“Elitist” Australian architect publicity drive slammed


An Australian campaign highlighting the professionalism of architects has come under fire for “elitism”.

The Australian Institute of Architects (AIA) consumer engagement programme is causing a stir following a recent publicity drive.

“Ask An Architect” was launched by the AIA in September 2014 to provide advice and information about architecture and working with architects to those interested in buying, building, renovating or maintaining a home.


But the Building Designers Association of Victoria (BDAV) has contacted the country’s Competition and Consumer Commission and called on the AIA to immediately end the “misleading” campaign.

The ads include an image of a floret of broccoli and the words “You wouldn’t ask a butcher about broccoli, so when it comes to building and renovating, ask an architect”.

It then states: “You talk to someone with the degree and the years of experience to bring it to life. An architect.

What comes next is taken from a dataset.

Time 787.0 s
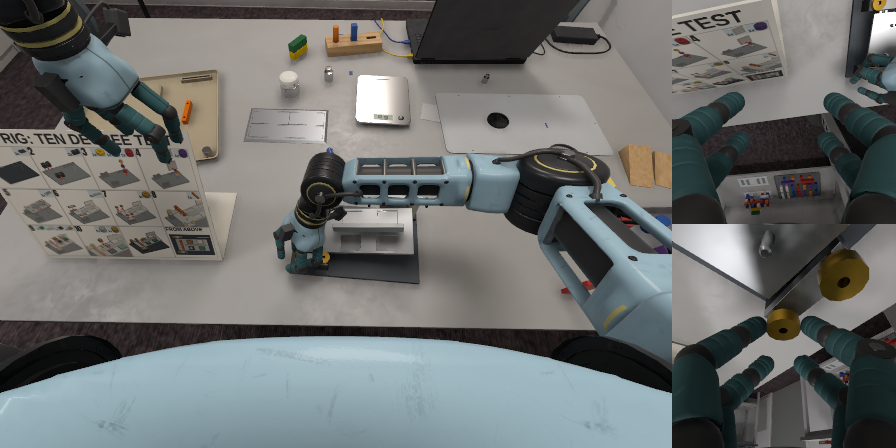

Not a designer, draughtsman or your sister’s husband’s brother who’s handy on a computer”.

President of the BDAV, Alistair McDonald says the campaign is misleading.

He said: “I think it’s a form of elitism.

“We’re concerned that the AIA are misleading the public or the consumers saying that we’re not qualified, basically trying to restrict trade for our members or registered draughts-people generally, just to try and monopolise the market.”